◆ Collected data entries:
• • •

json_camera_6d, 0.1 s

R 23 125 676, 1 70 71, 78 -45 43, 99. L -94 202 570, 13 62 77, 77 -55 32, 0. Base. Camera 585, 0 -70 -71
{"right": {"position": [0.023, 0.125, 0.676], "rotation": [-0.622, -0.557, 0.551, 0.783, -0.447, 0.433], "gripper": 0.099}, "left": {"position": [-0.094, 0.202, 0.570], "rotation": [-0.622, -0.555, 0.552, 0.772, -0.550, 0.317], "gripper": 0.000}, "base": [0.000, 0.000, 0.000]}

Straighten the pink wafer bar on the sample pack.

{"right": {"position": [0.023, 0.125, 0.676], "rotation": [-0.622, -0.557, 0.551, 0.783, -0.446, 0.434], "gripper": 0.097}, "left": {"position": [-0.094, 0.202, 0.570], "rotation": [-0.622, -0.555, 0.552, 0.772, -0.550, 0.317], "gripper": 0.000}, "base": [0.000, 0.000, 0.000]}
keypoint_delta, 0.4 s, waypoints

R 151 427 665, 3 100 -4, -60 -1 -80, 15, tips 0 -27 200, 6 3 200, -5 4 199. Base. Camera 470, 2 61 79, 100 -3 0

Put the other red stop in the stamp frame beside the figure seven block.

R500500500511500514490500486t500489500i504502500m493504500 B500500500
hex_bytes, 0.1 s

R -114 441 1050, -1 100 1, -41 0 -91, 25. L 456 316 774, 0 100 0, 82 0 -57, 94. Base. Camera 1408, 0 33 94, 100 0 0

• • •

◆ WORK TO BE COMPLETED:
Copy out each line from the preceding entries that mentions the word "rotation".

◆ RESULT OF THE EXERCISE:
{"right": {"position": [0.023, 0.125, 0.676], "rotation": [-0.622, -0.557, 0.551, 0.783, -0.447, 0.433], "gripper": 0.099}, "left": {"position": [-0.094, 0.202, 0.570], "rotation": [-0.622, -0.555, 0.552, 0.772, -0.550, 0.317], "gripper": 0.000}, "base": [0.000, 0.000, 0.000]}
{"right": {"position": [0.023, 0.125, 0.676], "rotation": [-0.622, -0.557, 0.551, 0.783, -0.446, 0.434], "gripper": 0.097}, "left": {"position": [-0.094, 0.202, 0.570], "rotation": [-0.622, -0.555, 0.552, 0.772, -0.550, 0.317], "gripper": 0.000}, "base": [0.000, 0.000, 0.000]}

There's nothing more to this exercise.